I had no words. I had waited and prayed and waited some more for a man like this, and here he was dancing with me in his beautiful apartment. This is the love that I’d been waiting for. I buried my face into his chest and smiled, and I whispered something to him that I don’t remember. But it made him happy, and we danced until we were tired and fell asleep.

The next morning I got a call from Amber. Leo had left to get us some breakfast. “Hey girl, what’s going on? What happened with Dre yesterday?” I was still trying to rub my eyes into consciousness. Amber was calm on the other end of the phone, with a tinge of embarrassment. “We talked it out, and we decided to get back together,” she told me. “He’s really trying to do better. He showed me his phone and he blocked her on everything, so there’s nothing to worry about. I think this time is gonna be different, Joy.” I couldn’t tell if she really believed that or not. I guess you have to if you decide to continue, even if it’s only a little bit. 

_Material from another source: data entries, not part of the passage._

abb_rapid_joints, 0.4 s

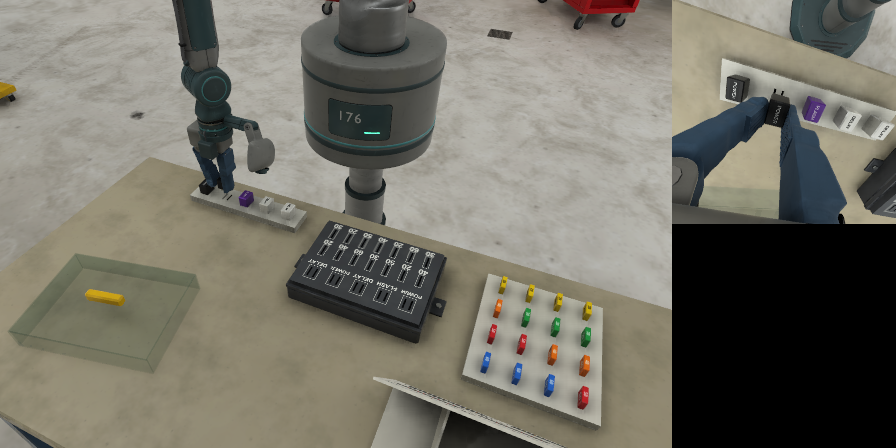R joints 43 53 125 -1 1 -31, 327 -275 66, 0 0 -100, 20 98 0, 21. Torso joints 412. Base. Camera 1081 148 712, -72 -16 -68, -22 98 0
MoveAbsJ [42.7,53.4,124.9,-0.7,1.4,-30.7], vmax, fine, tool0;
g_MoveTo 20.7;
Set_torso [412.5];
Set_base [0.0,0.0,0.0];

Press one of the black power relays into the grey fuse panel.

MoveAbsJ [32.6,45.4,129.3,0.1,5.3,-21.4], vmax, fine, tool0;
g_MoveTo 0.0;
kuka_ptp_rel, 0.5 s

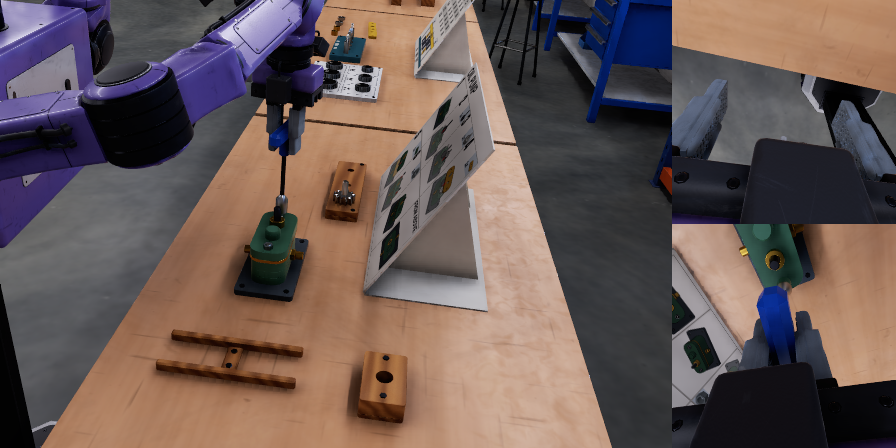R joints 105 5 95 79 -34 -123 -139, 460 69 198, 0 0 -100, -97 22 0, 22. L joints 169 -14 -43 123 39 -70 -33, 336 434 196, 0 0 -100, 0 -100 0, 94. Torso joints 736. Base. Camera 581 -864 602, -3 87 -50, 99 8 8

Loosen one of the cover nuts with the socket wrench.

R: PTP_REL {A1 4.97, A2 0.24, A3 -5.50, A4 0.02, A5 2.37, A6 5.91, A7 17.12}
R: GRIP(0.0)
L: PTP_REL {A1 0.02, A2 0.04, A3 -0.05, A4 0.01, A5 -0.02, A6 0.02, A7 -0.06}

She told me more about the conversation they had and about how he bought her a beautiful new dress with expensive shoes to match. “Love is complicated, Joy. You know that. There are ups and downs in every relationship. We’re no exception. I know I’m not gonna find this kind of connection anywhere else, and we always come back to each other, so I think that’s proof that this is special. This is what real love looks like, and I’m willing to fight for it.” I wondered how much of that was what he had told her to win her back. I told her that I hope he genuinely commits to doing better, and that I’d see her soon.

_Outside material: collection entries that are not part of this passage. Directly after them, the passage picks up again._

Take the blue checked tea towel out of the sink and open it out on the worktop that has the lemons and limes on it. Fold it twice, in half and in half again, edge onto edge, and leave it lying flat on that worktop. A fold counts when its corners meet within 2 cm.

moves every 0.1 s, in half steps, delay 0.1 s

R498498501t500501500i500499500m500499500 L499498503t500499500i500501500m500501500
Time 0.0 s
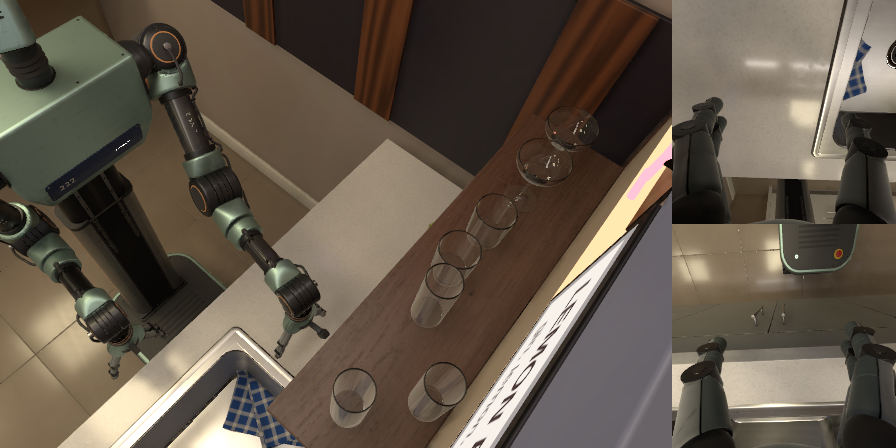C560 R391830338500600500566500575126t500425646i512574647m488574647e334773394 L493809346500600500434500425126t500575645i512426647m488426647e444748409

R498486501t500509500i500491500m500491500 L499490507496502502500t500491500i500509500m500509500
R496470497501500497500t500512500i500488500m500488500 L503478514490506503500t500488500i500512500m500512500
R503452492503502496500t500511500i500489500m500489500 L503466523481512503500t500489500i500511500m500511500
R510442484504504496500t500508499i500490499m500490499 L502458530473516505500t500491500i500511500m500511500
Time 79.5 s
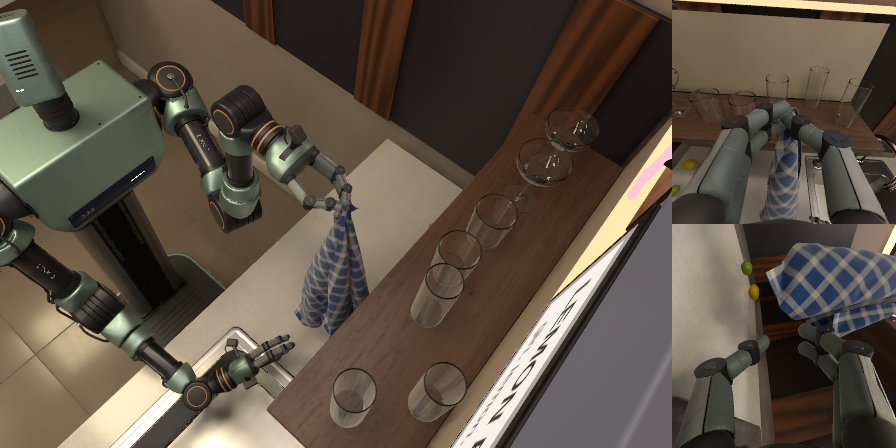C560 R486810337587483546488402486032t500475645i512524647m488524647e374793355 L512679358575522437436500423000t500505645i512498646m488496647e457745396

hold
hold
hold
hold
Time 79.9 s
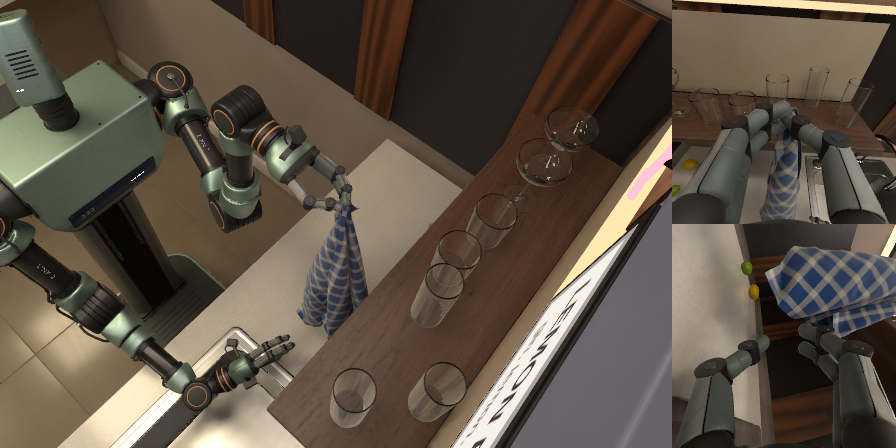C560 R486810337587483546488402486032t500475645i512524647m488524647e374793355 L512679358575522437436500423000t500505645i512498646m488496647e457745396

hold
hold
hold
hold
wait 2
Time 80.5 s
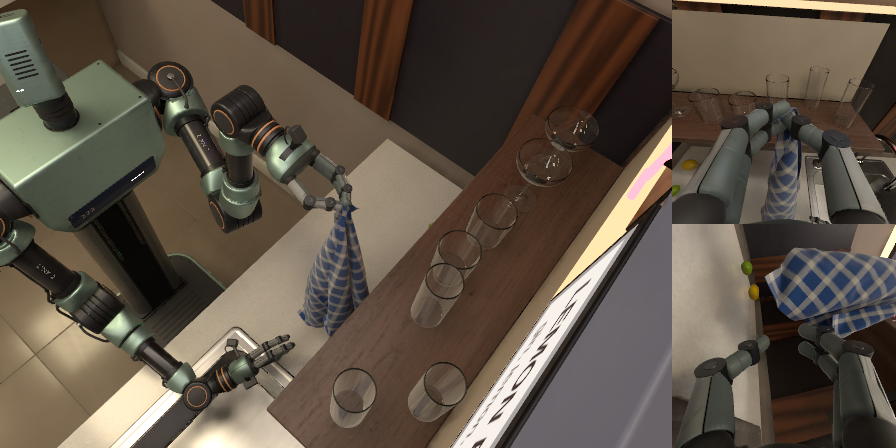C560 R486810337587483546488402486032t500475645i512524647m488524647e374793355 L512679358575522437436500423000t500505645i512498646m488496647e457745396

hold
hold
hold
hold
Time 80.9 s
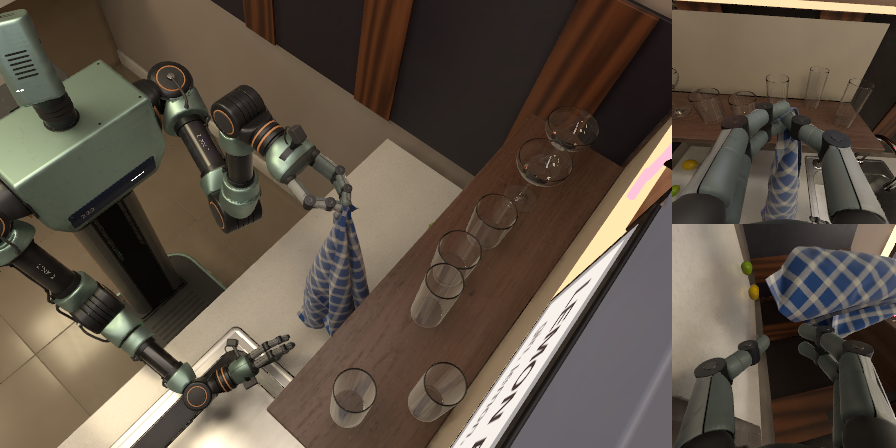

Love has so many different looks and feels. Sometimes it’s like smooth, expensive leather that’s built to last through all phases and stages of love. And sometimes it’s like frayed burlap – you can put it on and you’ll be covered, but you’ll always know that this isn’t the material you’re supposed to be wearing. The question we have to ask ourselves is, do we want love that simply does the bare minimum, or do we want satiating, long-lasting love? And what are we willing to do to get it?